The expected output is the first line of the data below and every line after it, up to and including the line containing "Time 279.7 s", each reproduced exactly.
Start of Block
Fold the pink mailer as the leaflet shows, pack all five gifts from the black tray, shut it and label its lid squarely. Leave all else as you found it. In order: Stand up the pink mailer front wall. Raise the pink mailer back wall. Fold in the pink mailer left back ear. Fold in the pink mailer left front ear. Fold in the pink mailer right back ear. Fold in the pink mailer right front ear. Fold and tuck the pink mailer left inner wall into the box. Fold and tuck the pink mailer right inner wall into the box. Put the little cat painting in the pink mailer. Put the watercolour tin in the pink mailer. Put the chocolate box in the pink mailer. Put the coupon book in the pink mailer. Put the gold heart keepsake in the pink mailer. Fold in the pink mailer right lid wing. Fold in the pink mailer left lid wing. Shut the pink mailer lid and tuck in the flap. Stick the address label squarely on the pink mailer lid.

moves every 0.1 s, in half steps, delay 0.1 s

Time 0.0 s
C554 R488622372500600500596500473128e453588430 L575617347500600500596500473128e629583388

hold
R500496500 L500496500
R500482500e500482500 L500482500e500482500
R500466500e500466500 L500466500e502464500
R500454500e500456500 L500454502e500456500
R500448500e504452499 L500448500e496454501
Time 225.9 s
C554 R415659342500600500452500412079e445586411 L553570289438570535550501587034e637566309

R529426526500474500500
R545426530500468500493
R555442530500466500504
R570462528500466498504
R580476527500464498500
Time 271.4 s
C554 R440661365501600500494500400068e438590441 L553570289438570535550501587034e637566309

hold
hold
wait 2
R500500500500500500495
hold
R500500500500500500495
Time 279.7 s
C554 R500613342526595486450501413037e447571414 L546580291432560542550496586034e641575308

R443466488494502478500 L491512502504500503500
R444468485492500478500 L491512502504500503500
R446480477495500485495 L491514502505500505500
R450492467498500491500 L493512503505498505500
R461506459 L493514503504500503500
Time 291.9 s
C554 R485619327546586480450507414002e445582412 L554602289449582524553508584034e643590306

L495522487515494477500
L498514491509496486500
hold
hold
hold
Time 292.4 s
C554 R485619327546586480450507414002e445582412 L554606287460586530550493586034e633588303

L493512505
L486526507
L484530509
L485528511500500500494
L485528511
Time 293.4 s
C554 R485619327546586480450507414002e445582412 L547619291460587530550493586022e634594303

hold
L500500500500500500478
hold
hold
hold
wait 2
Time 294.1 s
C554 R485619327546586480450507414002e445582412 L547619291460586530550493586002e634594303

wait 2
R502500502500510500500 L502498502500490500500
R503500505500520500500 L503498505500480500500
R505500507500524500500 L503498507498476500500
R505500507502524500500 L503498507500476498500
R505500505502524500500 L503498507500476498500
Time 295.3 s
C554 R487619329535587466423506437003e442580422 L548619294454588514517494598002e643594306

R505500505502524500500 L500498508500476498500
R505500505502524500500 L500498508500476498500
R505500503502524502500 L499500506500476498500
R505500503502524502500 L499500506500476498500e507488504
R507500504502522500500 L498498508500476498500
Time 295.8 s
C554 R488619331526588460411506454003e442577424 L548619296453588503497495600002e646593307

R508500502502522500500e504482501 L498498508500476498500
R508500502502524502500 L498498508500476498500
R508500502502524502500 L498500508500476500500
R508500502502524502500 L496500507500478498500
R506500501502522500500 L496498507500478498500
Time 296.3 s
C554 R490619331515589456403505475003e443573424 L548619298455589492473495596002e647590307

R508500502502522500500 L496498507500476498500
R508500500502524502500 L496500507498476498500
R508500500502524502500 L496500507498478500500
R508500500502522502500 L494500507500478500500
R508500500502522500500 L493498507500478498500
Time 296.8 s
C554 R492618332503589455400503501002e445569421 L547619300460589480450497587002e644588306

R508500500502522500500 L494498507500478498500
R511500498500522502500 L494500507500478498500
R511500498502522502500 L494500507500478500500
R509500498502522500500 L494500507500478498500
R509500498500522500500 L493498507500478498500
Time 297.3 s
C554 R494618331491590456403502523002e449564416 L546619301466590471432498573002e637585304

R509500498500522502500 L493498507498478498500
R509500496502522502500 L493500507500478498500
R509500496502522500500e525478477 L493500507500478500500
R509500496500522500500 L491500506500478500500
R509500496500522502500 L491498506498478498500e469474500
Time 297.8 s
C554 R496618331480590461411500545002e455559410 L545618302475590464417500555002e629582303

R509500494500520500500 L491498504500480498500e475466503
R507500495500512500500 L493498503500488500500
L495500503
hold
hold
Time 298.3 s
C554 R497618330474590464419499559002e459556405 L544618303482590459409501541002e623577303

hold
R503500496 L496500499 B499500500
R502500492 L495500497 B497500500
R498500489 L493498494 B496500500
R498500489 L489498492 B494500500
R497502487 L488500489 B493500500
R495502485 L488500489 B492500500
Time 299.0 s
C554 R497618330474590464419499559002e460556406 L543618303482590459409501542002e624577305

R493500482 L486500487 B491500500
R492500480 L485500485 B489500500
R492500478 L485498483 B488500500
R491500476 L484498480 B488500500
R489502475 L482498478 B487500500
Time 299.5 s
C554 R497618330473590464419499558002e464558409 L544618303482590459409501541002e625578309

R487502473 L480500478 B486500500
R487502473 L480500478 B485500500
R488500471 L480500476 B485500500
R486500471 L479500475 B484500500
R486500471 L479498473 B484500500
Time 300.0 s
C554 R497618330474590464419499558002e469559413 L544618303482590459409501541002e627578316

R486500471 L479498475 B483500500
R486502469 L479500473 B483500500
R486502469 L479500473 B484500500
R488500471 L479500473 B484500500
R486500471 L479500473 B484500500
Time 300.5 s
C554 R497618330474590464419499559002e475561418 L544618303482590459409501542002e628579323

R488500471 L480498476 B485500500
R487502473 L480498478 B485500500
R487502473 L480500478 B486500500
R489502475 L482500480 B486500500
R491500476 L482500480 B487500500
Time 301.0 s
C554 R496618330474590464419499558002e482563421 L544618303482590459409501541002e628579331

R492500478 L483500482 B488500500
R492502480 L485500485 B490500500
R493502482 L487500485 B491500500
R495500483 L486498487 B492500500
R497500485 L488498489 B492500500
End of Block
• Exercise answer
Fold the pink mailer as the leaflet shows, pack all five gifts from the black tray, shut it and label its lid squarely. Leave all else as you found it. In order: Stand up the pink mailer front wall. Raise the pink mailer back wall. Fold in the pink mailer left back ear. Fold in the pink mailer left front ear. Fold in the pink mailer right back ear. Fold in the pink mailer right front ear. Fold and tuck the pink mailer left inner wall into the box. Fold and tuck the pink mailer right inner wall into the box. Put the little cat painting in the pink mailer. Put the watercolour tin in the pink mailer. Put the chocolate box in the pink mailer. Put the coupon book in the pink mailer. Put the gold heart keepsake in the pink mailer. Fold in the pink mailer right lid wing. Fold in the pink mailer left lid wing. Shut the pink mailer lid and tuck in the flap. Stick the address label squarely on the pink mailer lid.

moves every 0.1 s, in half steps, delay 0.1 s

Time 0.0 s
C554 R488622372500600500596500473128e453588430 L575617347500600500596500473128e629583388

hold
R500496500 L500496500
R500482500e500482500 L500482500e500482500
R500466500e500466500 L500466500e502464500
R500454500e500456500 L500454502e500456500
R500448500e504452499 L500448500e496454501
Time 225.9 s
C554 R415659342500600500452500412079e445586411 L553570289438570535550501587034e637566309

R529426526500474500500
R545426530500468500493
R555442530500466500504
R570462528500466498504
R580476527500464498500
Time 271.4 s
C554 R440661365501600500494500400068e438590441 L553570289438570535550501587034e637566309

hold
hold
wait 2
R500500500500500500495
hold
R500500500500500500495
Time 279.7 s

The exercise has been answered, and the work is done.